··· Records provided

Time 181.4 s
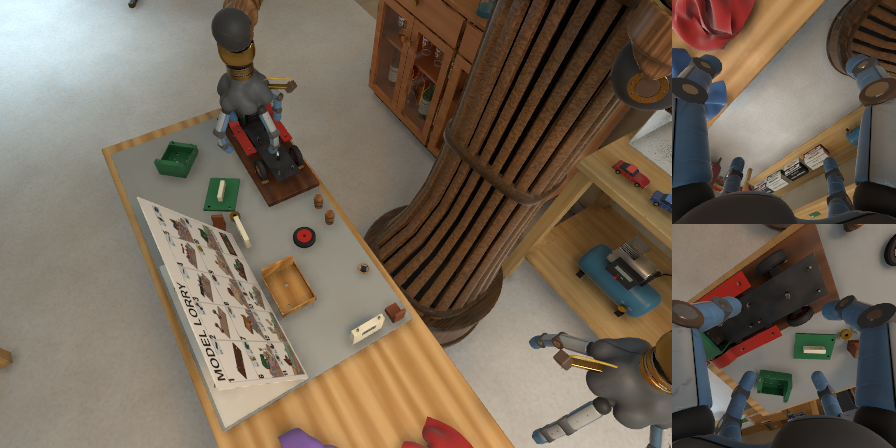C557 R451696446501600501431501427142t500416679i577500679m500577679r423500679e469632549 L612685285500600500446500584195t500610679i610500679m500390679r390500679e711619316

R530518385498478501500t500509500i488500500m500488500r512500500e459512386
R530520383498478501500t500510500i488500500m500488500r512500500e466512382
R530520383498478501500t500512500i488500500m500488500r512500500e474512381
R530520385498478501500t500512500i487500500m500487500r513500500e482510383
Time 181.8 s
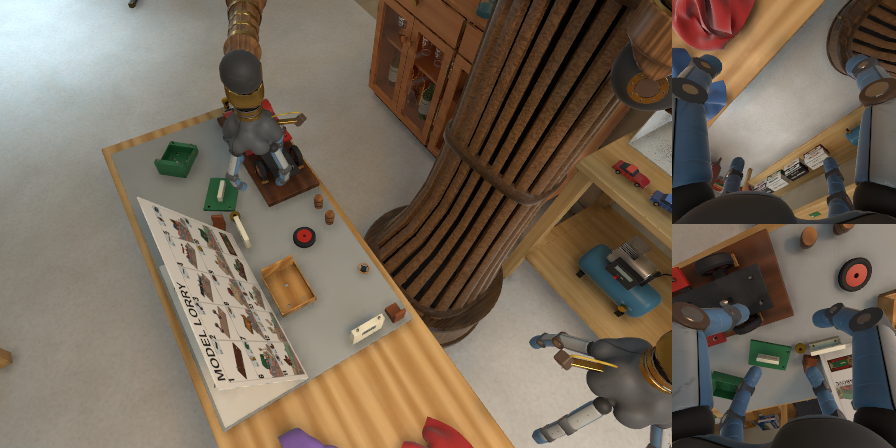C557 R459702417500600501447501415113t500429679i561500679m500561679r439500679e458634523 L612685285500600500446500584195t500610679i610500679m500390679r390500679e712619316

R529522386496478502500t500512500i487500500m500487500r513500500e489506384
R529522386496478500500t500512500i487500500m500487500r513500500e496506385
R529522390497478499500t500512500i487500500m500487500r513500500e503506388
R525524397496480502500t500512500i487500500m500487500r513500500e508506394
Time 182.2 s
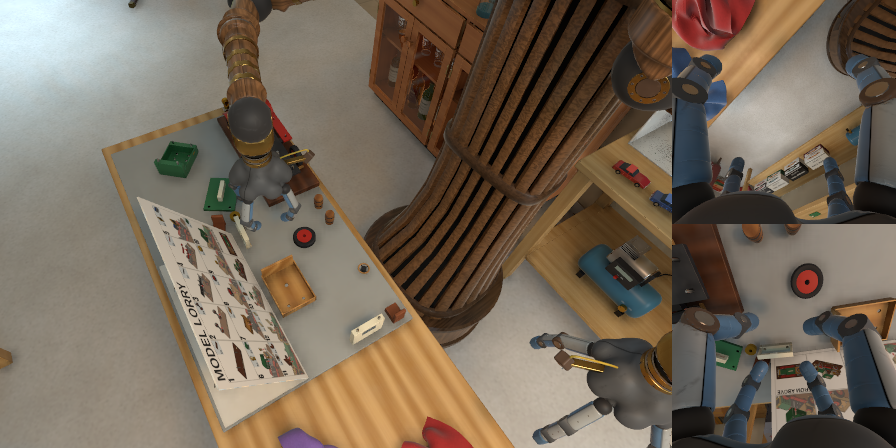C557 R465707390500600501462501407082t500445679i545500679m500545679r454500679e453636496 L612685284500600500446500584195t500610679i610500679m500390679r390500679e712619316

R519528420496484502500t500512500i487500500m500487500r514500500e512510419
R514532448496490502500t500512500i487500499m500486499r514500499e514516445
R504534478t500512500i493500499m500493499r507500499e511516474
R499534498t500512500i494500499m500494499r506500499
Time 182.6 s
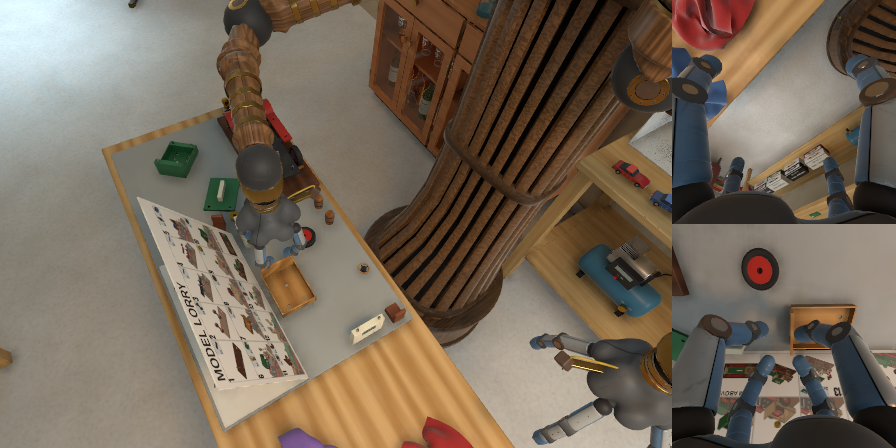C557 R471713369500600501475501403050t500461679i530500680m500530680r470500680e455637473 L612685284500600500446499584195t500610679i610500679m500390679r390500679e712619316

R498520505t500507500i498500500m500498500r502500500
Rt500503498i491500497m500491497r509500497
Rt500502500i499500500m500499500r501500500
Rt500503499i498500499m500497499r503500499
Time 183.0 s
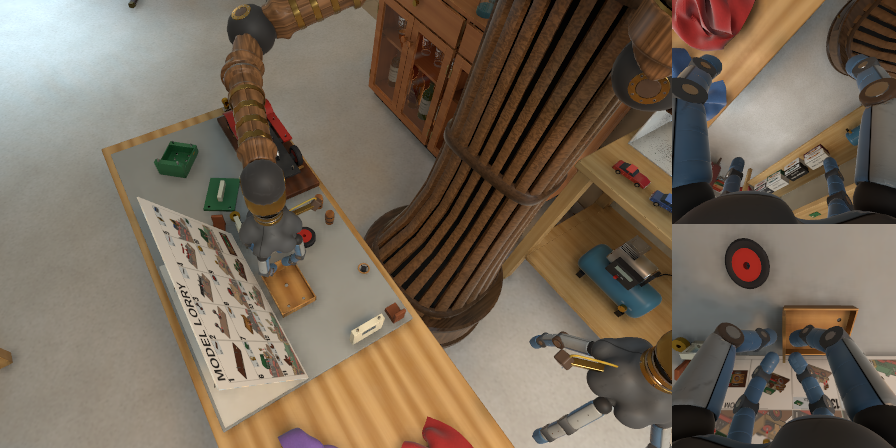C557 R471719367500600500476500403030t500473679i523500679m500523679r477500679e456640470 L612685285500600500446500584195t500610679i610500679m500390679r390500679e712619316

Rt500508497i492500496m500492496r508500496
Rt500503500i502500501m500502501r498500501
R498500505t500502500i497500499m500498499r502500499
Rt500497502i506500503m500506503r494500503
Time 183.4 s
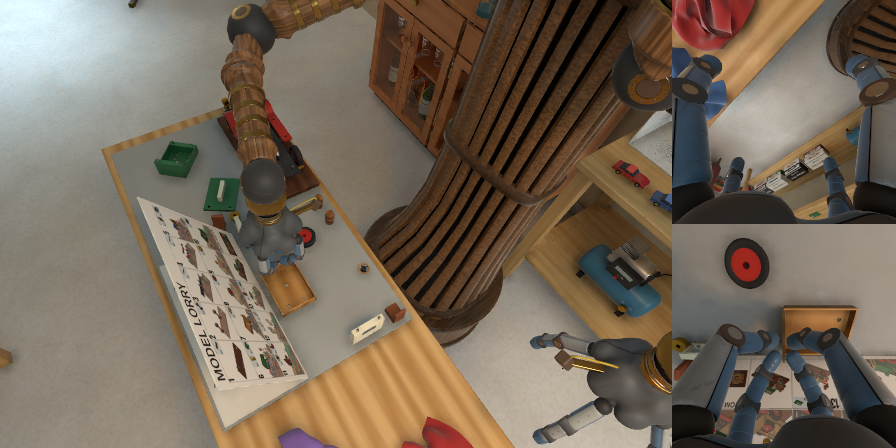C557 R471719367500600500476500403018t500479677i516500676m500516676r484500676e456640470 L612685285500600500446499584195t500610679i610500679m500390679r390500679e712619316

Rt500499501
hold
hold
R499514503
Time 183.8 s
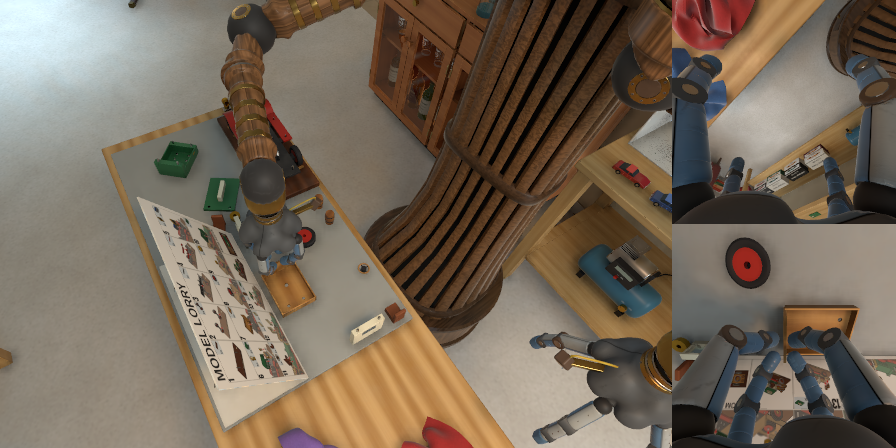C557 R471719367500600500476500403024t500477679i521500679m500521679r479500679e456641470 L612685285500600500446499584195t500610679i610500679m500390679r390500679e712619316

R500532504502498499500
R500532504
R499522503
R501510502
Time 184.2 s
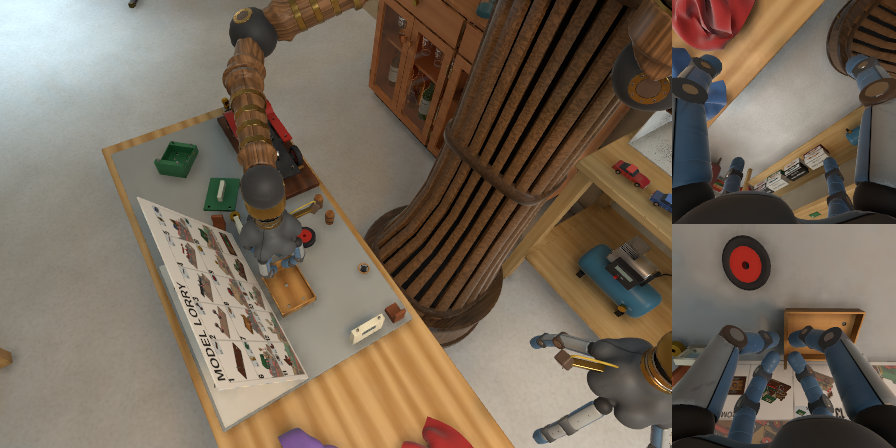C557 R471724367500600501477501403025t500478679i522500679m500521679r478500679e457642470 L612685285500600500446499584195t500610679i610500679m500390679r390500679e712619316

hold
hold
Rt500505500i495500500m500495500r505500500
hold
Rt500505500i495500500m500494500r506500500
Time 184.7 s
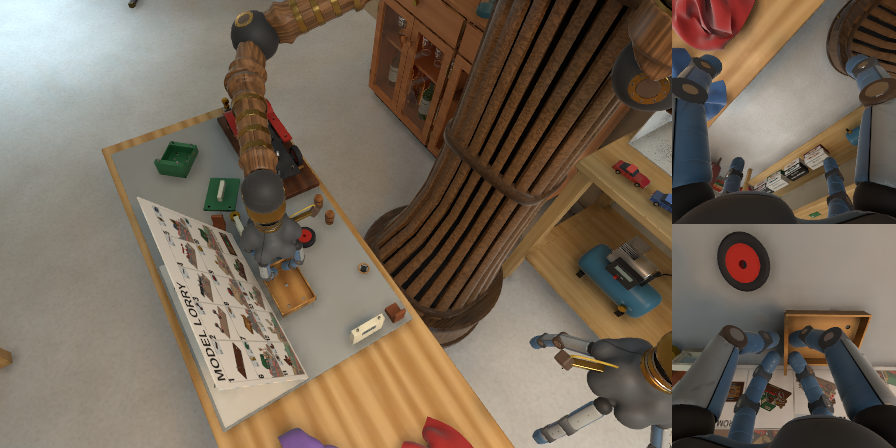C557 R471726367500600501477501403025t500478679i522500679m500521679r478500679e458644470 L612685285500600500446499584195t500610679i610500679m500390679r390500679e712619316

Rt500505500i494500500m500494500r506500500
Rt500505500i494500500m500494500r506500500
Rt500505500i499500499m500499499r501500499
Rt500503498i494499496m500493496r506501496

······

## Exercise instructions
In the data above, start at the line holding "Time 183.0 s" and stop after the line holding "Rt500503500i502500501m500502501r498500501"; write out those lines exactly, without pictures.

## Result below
Time 183.0 s
C557 R471719367500600500476500403030t500473679i523500679m500523679r477500679e456640470 L612685285500600500446500584195t500610679i610500679m500390679r390500679e712619316

Rt500508497i492500496m500492496r508500496
Rt500503500i502500501m500502501r498500501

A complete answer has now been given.